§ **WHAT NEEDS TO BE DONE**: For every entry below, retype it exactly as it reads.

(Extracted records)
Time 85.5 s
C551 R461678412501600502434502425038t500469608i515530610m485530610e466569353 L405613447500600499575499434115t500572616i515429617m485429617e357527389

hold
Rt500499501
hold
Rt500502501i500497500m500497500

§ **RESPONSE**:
Time 85.5 s
C551 R461678412501600502434502425038t500469608i515530610m485530610e466569353 L405613447500600499575499434115t500572616i515429617m485429617e357527389

hold
Rt500499501
hold
Rt500502501i500497500m500497500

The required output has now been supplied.